Nutritional Benefits
- Bananas: Packed with potassium and vitamin C, they add natural sweetness and energy.
- Oat Flour: High in fiber and vitamins, oat flour is a heart-healthy gluten-free option.
- Eggs: Provide protein and help bind the ingredients together, adding structure to the bread.
Dietary Information
- Gluten-Free Option: Use certified gluten-free oat flour for a completely gluten-free bread.
- Dairy-Free Option: Replace regular milk with plant-based milk for a dairy-free version.
- Refined Sugar-Free: Naturally sweetened with bananas or optional sweeteners like honey or date paste.
Nutritional Facts (per slice)
- Calories: 150 kcal
- Protein: 5g
- Fat: 5g
- Carbohydrates: 20g
- Fiber: 3g
Storage
- Room Temperature: Store banana bread in an airtight container for up to 3 days.
- Refrigeration: Can be refrigerated for up to a week.
- Freezing: Freeze individual slices for up to 2 months. Thaw at room temperature or toast before serving.
Frequently Asked Questions (FAQs)
1. Can I use regular flour instead of oat flour?
Yes, you can use regular all-purpose flour if you prefer, but the texture and nutritional profile will differ. Oat flour is gluten-free and adds fiber, while all-purpose flour contains gluten and fewer nutrients.
2. Can I make this banana bread without eggs?
Yes, you can use a flax egg or chia egg as a substitute for the eggs. To make a flax egg, combine 1 tablespoon of ground flaxseed with 2.5 tablespoons of water. Let it sit for 5 minutes to thicken before adding it to the recipe.
3. How ripe should the bananas be for this recipe?
The bananas should be ripe with plenty of brown spots. The riper the bananas, the sweeter the bread will be. If you use bananas that aren’t fully ripe, you can bake or microwave them to bring out their natural sweetness.
4. Can I add nuts or chocolate to the banana bread?
Yes! Feel free to add chopped walnuts, pecans, dark chocolate chips, or even raisins to the batter for extra flavor and texture. Just fold them in gently after the dry ingredients are mixed in.
5. How can I make the banana bread sweeter?
You can add your preferred sweetener such as honey, maple syrup, stevia, or date paste. However, keep in mind that ripe bananas already provide significant sweetness, so adjust the amount to your taste.
6. Can I make this banana bread without any sweetener?

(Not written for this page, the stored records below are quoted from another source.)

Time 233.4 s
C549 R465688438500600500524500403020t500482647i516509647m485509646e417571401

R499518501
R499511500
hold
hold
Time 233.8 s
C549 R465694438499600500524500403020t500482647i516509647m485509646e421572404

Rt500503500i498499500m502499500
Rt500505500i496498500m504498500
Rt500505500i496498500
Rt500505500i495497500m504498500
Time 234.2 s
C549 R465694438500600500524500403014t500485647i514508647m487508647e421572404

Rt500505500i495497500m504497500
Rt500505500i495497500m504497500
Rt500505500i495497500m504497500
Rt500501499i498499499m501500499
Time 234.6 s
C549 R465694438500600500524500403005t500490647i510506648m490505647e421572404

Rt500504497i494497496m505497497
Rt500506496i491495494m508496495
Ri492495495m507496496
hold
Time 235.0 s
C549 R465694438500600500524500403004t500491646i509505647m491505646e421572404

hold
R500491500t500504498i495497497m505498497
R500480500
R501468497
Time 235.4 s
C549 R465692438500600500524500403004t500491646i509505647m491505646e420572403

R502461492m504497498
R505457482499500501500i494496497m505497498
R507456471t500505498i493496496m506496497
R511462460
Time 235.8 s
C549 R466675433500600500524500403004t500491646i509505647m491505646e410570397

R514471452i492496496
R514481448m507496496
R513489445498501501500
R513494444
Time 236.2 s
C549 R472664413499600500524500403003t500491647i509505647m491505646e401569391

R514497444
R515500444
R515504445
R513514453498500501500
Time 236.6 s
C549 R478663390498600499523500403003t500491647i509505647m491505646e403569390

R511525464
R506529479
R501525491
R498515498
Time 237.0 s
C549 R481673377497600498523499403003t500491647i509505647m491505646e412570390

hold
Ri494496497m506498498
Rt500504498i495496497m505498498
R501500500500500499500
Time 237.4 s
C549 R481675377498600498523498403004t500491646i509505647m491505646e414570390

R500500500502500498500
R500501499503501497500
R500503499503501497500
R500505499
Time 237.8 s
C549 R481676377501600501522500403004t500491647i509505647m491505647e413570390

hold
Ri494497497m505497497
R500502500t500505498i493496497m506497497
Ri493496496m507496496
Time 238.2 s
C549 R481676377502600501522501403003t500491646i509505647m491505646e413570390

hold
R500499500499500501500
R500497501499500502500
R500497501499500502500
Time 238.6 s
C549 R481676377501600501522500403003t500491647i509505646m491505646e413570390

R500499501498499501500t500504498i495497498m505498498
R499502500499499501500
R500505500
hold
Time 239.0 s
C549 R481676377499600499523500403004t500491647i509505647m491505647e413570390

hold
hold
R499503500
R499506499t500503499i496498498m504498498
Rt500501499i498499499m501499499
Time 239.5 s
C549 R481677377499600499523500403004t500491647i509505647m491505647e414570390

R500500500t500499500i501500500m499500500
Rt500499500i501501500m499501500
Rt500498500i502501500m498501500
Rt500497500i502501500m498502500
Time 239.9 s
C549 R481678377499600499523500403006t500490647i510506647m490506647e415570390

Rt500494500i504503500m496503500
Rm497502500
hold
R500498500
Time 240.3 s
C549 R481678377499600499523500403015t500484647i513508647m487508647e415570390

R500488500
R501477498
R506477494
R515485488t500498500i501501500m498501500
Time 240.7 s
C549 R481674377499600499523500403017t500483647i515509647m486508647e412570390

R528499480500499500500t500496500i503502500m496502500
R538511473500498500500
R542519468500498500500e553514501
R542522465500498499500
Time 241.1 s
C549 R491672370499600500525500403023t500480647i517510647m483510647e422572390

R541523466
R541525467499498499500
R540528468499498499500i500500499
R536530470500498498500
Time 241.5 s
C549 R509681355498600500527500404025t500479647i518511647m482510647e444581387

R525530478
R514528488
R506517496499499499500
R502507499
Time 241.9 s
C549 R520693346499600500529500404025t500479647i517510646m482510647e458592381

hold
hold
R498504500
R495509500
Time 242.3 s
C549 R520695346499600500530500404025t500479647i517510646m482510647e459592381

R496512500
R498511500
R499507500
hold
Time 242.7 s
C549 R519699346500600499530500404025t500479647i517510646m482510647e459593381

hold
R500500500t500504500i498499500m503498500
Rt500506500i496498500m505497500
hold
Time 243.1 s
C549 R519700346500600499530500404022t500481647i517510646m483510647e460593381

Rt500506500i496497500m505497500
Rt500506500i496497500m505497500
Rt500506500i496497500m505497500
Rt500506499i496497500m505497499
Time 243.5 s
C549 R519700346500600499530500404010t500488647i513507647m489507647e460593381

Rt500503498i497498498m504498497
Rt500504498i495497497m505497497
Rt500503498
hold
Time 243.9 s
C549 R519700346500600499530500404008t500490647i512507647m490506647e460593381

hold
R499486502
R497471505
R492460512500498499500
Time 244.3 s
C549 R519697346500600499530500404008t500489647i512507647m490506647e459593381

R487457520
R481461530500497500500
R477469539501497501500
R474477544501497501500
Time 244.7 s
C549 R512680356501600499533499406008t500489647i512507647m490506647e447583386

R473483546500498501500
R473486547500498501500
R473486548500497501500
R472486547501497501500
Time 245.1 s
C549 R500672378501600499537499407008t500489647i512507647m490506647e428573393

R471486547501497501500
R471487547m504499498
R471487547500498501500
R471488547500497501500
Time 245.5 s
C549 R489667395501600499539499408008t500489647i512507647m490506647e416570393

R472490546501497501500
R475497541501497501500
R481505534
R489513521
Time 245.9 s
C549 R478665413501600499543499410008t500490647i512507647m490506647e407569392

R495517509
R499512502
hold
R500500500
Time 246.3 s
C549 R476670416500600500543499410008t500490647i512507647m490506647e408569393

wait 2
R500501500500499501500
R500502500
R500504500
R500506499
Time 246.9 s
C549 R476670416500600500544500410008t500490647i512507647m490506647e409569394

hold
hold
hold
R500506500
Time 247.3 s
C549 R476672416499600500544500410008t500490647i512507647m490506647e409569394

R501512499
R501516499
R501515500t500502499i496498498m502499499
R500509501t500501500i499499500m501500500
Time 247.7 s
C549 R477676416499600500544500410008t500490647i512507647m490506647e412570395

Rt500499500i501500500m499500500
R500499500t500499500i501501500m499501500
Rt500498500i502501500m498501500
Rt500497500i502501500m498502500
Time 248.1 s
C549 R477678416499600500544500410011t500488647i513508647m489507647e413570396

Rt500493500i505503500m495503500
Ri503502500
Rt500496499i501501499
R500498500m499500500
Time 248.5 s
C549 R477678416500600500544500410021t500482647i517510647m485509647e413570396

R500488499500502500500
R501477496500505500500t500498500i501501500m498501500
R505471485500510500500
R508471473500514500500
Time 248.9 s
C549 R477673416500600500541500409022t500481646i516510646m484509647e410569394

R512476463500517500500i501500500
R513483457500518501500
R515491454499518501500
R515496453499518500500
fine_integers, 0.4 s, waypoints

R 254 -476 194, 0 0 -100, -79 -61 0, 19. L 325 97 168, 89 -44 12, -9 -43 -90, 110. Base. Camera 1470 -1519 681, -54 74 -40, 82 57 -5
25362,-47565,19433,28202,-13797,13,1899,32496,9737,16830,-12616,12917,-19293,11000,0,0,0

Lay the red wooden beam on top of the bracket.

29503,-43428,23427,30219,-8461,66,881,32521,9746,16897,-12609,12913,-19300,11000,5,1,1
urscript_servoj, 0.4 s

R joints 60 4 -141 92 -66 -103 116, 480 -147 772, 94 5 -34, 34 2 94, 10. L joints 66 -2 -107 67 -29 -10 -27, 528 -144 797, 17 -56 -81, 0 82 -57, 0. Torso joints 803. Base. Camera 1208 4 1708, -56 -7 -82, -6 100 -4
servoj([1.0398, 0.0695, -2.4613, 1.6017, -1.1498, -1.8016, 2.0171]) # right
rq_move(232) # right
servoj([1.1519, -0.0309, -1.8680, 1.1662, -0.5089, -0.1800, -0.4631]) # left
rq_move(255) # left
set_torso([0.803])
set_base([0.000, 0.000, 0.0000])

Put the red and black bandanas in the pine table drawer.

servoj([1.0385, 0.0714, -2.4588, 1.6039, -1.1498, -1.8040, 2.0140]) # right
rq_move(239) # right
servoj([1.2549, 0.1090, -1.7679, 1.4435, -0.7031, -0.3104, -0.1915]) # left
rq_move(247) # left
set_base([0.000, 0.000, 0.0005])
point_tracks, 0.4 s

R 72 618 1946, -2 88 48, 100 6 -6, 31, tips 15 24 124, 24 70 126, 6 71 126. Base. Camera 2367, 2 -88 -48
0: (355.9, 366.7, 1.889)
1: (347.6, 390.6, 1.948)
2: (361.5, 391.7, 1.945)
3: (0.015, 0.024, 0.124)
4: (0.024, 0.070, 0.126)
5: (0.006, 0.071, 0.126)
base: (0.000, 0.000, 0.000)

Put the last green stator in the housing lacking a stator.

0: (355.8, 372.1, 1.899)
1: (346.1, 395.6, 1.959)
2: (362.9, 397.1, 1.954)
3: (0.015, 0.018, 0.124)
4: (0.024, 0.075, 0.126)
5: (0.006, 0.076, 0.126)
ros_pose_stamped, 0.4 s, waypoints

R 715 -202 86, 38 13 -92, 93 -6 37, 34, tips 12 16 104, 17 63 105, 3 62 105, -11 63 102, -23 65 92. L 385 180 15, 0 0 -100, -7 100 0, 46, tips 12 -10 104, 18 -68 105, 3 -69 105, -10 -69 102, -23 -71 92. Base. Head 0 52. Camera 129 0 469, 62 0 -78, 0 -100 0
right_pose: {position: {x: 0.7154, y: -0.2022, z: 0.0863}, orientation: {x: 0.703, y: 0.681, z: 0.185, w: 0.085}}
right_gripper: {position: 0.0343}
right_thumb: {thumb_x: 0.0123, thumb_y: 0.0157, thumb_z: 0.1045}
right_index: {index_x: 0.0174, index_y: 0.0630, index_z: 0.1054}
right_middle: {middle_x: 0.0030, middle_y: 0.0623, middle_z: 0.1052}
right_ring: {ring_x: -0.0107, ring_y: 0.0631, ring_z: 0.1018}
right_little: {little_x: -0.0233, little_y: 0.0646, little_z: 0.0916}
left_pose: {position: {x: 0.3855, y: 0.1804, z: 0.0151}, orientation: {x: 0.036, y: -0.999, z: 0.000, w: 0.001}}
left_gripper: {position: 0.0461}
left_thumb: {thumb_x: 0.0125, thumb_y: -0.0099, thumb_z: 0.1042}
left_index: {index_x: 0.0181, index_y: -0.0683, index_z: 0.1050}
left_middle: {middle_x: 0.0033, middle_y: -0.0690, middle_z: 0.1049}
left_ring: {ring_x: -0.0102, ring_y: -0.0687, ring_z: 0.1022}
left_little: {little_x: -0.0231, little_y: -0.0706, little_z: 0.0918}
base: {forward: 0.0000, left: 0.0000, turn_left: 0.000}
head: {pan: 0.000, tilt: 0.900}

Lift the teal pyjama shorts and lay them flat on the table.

Yes, you can make this banana bread without any additional sweetener if you prefer. The bananas will provide enough natural sweetness, especially if they are very ripe.
Conclusion
This Healthy Banana Bread with Oat Flour is a versatile and nutritious treat perfect for breakfast, snacks, or desserts. Made with simple ingredients and naturally sweetened, it’s easy to adapt to your dietary preferences. Whether you enjoy it plain, with spreads, or as a base for French toast, this banana bread is sure to become a staple in your kitchen. Plus, it’s heart-healthy, gluten-free, and offers a good dose of fiber. Enjoy this wholesome treat, and don’t forget to store leftovers for a quick snack later!